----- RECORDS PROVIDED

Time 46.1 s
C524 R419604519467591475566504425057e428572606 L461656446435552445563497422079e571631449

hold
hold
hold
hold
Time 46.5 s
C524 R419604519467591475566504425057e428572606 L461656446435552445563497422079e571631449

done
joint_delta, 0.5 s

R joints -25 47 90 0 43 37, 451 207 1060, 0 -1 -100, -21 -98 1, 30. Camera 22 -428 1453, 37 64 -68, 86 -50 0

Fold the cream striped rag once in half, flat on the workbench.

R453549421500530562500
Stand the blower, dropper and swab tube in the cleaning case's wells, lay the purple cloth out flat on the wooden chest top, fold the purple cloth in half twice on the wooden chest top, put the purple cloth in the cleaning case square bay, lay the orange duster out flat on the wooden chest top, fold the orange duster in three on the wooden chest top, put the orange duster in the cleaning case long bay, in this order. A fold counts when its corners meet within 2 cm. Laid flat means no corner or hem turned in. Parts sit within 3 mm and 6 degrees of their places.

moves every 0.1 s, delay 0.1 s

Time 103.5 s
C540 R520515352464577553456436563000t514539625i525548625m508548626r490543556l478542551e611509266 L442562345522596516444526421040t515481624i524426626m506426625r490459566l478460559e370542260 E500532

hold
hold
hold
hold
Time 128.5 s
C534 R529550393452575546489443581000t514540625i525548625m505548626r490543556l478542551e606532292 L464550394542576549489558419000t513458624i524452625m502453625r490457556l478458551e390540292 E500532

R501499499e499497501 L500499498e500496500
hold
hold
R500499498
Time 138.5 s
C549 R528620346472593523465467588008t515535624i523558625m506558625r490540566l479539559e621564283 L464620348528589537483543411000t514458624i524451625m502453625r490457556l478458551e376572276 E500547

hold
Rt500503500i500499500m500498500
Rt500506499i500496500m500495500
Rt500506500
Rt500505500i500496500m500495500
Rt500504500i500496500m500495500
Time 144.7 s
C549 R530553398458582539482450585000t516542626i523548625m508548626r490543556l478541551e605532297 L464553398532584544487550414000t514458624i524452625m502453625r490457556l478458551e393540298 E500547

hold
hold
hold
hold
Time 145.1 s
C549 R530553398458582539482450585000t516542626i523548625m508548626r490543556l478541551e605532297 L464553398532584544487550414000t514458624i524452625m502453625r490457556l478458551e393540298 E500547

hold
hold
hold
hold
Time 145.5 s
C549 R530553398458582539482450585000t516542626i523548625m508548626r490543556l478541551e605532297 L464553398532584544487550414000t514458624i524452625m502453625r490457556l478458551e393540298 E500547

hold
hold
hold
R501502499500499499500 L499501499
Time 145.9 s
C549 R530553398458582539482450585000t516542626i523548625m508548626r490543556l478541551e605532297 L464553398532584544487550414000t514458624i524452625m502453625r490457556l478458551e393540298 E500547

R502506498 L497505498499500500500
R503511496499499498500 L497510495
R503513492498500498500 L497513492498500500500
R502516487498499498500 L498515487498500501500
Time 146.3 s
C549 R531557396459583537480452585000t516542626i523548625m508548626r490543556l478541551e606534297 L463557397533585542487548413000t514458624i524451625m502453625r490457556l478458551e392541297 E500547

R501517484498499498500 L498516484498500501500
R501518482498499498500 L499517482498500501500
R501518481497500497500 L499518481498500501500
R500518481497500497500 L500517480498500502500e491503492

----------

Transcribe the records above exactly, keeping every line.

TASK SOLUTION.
Time 46.1 s
C524 R419604519467591475566504425057e428572606 L461656446435552445563497422079e571631449

hold
hold
hold
hold
Time 46.5 s
C524 R419604519467591475566504425057e428572606 L461656446435552445563497422079e571631449

done
joint_delta, 0.5 s

R joints -25 47 90 0 43 37, 451 207 1060, 0 -1 -100, -21 -98 1, 30. Camera 22 -428 1453, 37 64 -68, 86 -50 0

Fold the cream striped rag once in half, flat on the workbench.

R453549421500530562500
Stand the blower, dropper and swab tube in the cleaning case's wells, lay the purple cloth out flat on the wooden chest top, fold the purple cloth in half twice on the wooden chest top, put the purple cloth in the cleaning case square bay, lay the orange duster out flat on the wooden chest top, fold the orange duster in three on the wooden chest top, put the orange duster in the cleaning case long bay, in this order. A fold counts when its corners meet within 2 cm. Laid flat means no corner or hem turned in. Parts sit within 3 mm and 6 degrees of their places.

moves every 0.1 s, delay 0.1 s

Time 103.5 s
C540 R520515352464577553456436563000t514539625i525548625m508548626r490543556l478542551e611509266 L442562345522596516444526421040t515481624i524426626m506426625r490459566l478460559e370542260 E500532

hold
hold
hold
hold
Time 128.5 s
C534 R529550393452575546489443581000t514540625i525548625m505548626r490543556l478542551e606532292 L464550394542576549489558419000t513458624i524452625m502453625r490457556l478458551e390540292 E500532

R501499499e499497501 L500499498e500496500
hold
hold
R500499498
Time 138.5 s
C549 R528620346472593523465467588008t515535624i523558625m506558625r490540566l479539559e621564283 L464620348528589537483543411000t514458624i524451625m502453625r490457556l478458551e376572276 E500547

hold
Rt500503500i500499500m500498500
Rt500506499i500496500m500495500
Rt500506500
Rt500505500i500496500m500495500
Rt500504500i500496500m500495500
Time 144.7 s
C549 R530553398458582539482450585000t516542626i523548625m508548626r490543556l478541551e605532297 L464553398532584544487550414000t514458624i524452625m502453625r490457556l478458551e393540298 E500547

hold
hold
hold
hold
Time 145.1 s
C549 R530553398458582539482450585000t516542626i523548625m508548626r490543556l478541551e605532297 L464553398532584544487550414000t514458624i524452625m502453625r490457556l478458551e393540298 E500547

hold
hold
hold
hold
Time 145.5 s
C549 R530553398458582539482450585000t516542626i523548625m508548626r490543556l478541551e605532297 L464553398532584544487550414000t514458624i524452625m502453625r490457556l478458551e393540298 E500547

hold
hold
hold
R501502499500499499500 L499501499
Time 145.9 s
C549 R530553398458582539482450585000t516542626i523548625m508548626r490543556l478541551e605532297 L464553398532584544487550414000t514458624i524452625m502453625r490457556l478458551e393540298 E500547

R502506498 L497505498499500500500
R503511496499499498500 L497510495
R503513492498500498500 L497513492498500500500
R502516487498499498500 L498515487498500501500
Time 146.3 s
C549 R531557396459583537480452585000t516542626i523548625m508548626r490543556l478541551e606534297 L463557397533585542487548413000t514458624i524451625m502453625r490457556l478458551e392541297 E500547

R501517484498499498500 L498516484498500501500
R501518482498499498500 L499517482498500501500
R501518481497500497500 L499518481498500501500
R500518481497500497500 L500517480498500502500e491503492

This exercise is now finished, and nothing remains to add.